Repealing Obamacare would cut federal spending by $932 billion from 2013, when the Medicaid expansion in the states is scheduled to begin, through 2022. Block grants to the states represent another $810 billion in cuts. Combined, the cuts would eliminate 38 percent of federal spending on the program. For Mississippi, the cuts would be deeper: Under the House budget, the state would get 40 percent less money from the federal government than it would under the Affordable Care Act (see figure 3, below). In 2022, federal funds to Mississippi drops another 8 percent, to 48 percent less. Under the ACA, Mississippi stands to receive $8.2 billion in 2022; under the Republican plan, $4.2 billion (see figure 3).

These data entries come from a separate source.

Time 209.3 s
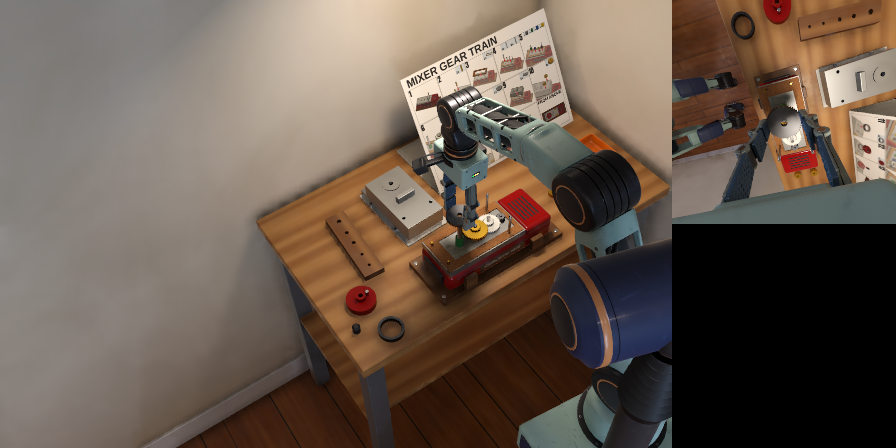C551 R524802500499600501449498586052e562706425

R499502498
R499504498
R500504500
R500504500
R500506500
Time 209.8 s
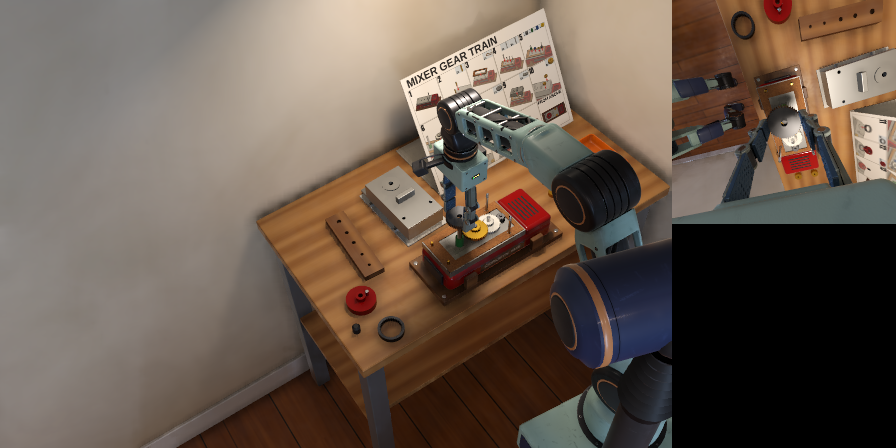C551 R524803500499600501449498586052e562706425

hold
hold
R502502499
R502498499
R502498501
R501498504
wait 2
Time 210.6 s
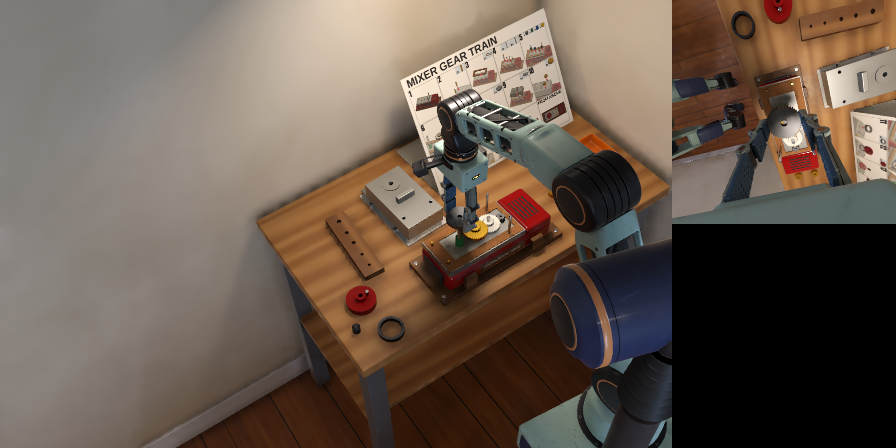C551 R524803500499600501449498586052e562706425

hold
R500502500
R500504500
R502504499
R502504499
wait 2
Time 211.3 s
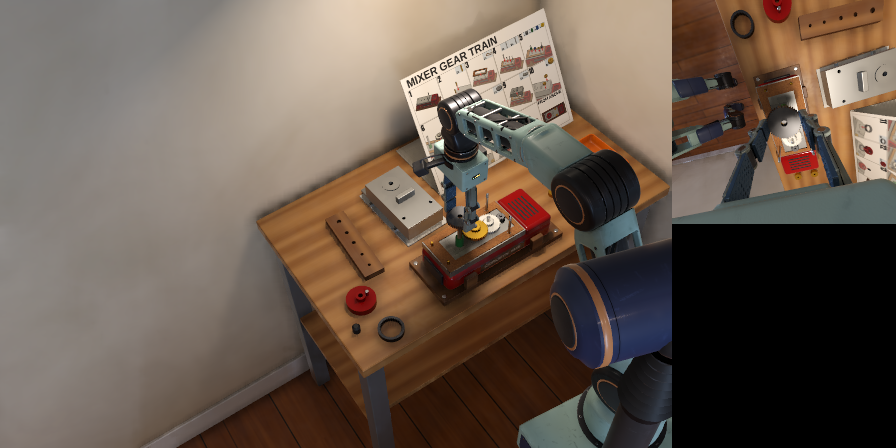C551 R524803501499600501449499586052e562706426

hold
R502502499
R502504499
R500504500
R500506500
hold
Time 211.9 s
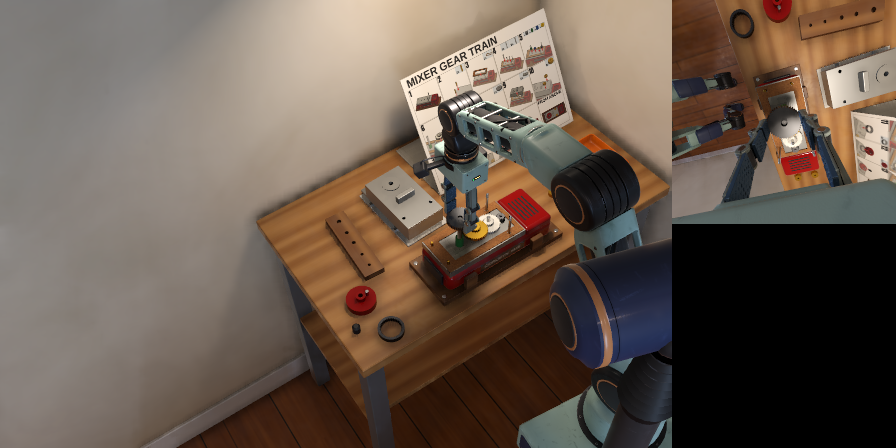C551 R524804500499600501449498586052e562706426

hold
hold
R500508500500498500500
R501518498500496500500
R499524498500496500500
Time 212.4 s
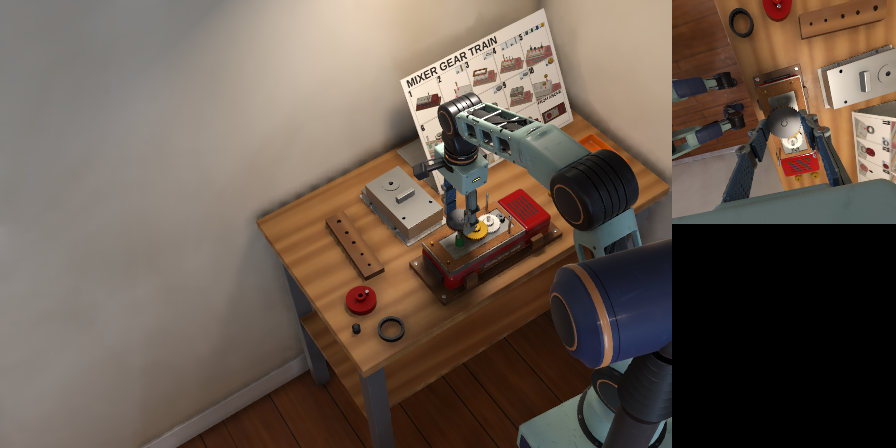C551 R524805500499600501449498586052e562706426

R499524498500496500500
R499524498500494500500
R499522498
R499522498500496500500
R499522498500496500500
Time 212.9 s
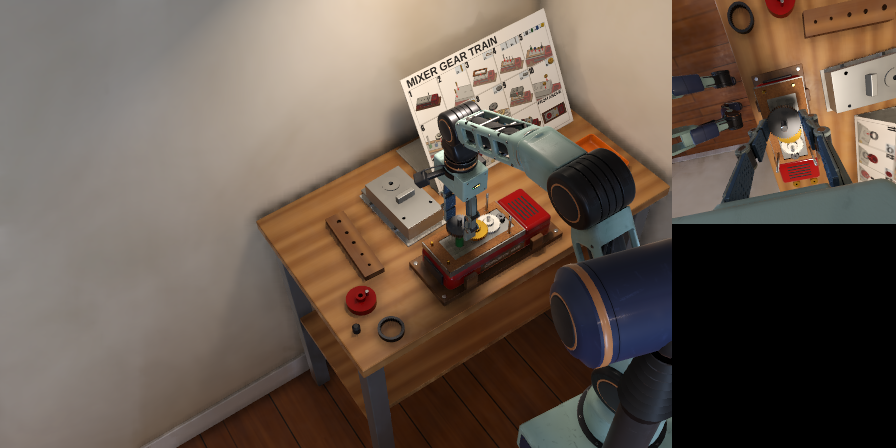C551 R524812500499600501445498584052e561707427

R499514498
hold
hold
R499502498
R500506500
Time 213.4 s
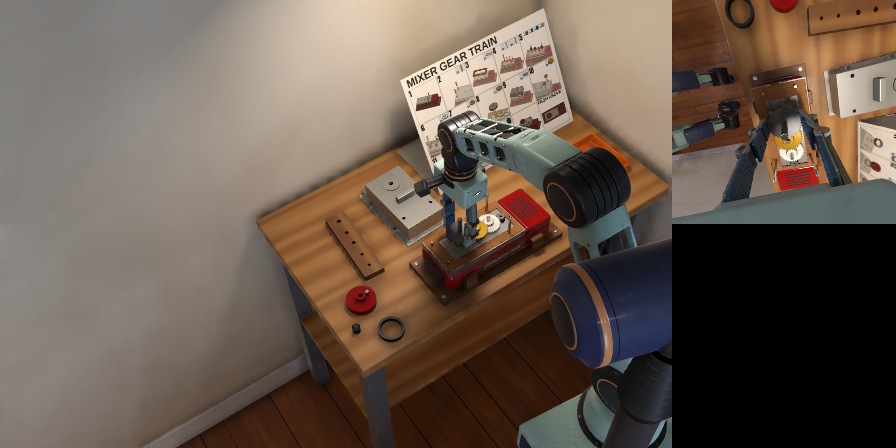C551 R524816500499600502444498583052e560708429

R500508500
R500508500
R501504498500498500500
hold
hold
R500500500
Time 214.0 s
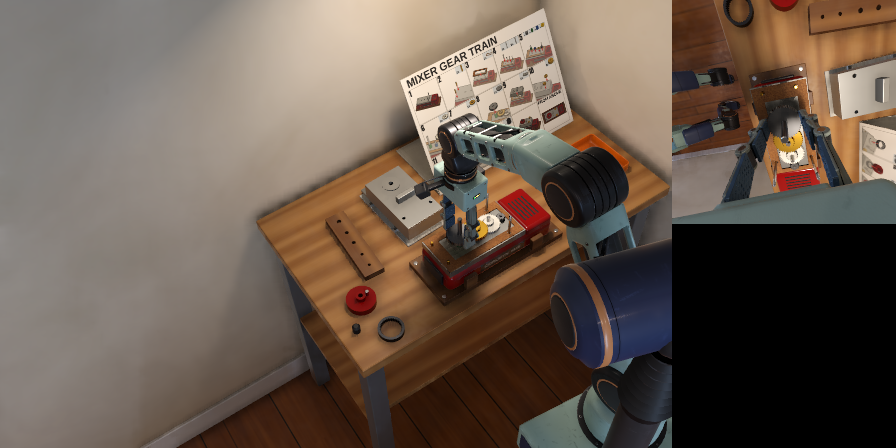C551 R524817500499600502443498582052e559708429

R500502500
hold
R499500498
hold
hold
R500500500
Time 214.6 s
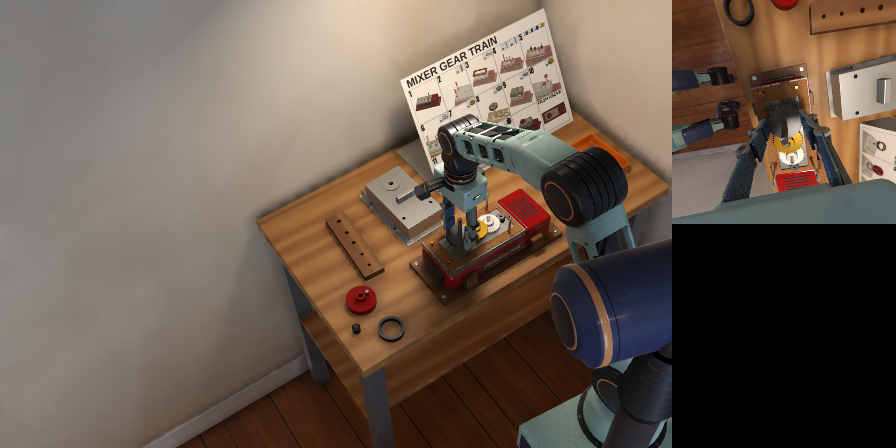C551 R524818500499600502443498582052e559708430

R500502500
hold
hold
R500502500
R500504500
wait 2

Medicaid enrollment would also be affected. Obamacare promises to provide health insurance for an estimated 32.9 million Americans by 2022, still leaving about 27 million uninsured, The Commonwealth Fund estimates. Under the Republican budget, the number of uninsured Americans climbs by 12 million almost immediately, resulting in 72 million uninsured in 2022. For Mississippi, the numbers are more dramatic. Under the Democratic plan, the number of uninsured drops to 10.6 percent; under the Republican plan, the uninsured rise to nearly one-third of the population.

Kaiser estimates that Mississippi would have to increase its Medicaid spending by $2.1 billion in 2022 to insure the same number of low-income citizens as the PPACA would do, an increase of 131 percent. (see figure 3)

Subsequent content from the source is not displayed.